2 Search problems
“Search” is such a broad term that this entire book could be called Classic Search Problems in Python. This chapter is about core search algorithms that every programmer should know. It does not claim to be comprehensive, despite the declaratory title.
2.1 DNA search
Genes are commonly represented in computer software as a sequence of the characters A, C, G, and T. Each letter represents a nucleotide, and the combination of three nucleotides is called a codon. This is illustrated in figure 2.1. A codon codes for a specific amino acid that together with other amino acids can form a protein. A classic task in bioinformatics software is to find a particular codon within a gene.

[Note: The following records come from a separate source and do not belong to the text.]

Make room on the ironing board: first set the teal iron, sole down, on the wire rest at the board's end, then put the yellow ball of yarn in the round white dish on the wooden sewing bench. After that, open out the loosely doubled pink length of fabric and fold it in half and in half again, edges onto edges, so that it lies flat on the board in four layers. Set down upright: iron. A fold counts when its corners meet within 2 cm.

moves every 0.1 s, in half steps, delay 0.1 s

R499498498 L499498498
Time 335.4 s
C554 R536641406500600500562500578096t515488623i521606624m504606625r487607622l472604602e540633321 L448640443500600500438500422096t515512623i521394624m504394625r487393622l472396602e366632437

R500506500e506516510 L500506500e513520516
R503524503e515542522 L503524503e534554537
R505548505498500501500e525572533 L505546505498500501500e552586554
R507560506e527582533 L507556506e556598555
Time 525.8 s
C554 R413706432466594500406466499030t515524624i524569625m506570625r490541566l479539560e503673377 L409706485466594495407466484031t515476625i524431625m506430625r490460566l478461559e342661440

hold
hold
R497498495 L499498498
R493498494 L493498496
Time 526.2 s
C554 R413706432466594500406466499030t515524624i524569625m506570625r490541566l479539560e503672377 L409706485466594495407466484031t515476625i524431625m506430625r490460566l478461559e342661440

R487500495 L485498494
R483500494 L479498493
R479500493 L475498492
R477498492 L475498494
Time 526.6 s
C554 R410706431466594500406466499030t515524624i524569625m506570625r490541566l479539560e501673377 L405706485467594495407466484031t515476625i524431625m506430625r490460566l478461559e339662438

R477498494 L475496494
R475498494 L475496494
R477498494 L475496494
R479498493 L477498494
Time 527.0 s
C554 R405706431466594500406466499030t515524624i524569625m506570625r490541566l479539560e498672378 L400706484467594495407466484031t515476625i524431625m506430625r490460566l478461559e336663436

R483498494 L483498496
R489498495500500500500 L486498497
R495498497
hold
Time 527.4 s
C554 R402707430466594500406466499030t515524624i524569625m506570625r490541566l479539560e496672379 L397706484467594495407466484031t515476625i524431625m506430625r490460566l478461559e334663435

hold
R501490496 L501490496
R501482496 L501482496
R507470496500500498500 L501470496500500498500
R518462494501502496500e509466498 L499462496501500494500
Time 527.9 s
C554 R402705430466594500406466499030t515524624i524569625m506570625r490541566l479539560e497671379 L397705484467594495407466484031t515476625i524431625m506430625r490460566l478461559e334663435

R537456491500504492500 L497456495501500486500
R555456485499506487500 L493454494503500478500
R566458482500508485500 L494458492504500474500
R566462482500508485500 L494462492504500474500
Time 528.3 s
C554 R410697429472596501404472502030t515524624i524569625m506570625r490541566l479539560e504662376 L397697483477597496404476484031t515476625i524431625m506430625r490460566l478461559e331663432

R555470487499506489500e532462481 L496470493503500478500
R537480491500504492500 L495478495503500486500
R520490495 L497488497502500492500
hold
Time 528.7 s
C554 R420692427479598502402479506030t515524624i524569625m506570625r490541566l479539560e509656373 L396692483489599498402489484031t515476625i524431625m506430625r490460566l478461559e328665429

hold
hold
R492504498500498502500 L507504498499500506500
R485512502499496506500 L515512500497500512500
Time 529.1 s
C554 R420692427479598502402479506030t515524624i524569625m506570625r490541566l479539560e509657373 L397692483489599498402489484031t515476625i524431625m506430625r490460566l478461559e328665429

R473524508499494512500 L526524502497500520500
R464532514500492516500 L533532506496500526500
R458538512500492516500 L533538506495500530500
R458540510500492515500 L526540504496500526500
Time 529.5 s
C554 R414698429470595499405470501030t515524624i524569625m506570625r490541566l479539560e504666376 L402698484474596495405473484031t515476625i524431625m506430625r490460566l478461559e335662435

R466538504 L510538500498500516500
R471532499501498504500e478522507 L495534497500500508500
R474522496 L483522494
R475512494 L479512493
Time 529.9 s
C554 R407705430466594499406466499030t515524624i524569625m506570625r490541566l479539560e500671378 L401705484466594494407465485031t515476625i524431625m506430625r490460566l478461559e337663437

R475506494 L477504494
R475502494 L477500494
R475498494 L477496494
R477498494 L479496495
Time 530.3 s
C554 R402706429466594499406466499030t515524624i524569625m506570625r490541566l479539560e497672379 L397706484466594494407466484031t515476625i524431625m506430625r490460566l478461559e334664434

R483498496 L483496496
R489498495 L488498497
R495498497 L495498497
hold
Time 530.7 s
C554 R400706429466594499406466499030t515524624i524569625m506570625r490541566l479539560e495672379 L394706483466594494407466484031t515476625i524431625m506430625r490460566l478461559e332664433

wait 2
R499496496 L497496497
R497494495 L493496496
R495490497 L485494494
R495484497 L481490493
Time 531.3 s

Figure 2.1 A nucleotide is represented by one of the letters A, C, G, and T. A codon is composed of three nucleotides, and a gene is composed of multiple codons.
2.1.1 Storing DNA
We can represent a nucleotide as a simple enum with four cases.
Listing 2.1 Gene.java
package chapter2;
import java.util.ArrayList;
import java.util.Collections;
import java.util.Comparator;
public class Gene {
public enum Nucleotide {
A, C, G, T
}
Codons can be defined as a combination of three Nucleotides. The constructor for the Codon class converts a String of three letters into a Codon. To implement search methods, we will need to be able to compare one Codon to another. Java has an interface for that, Comparable.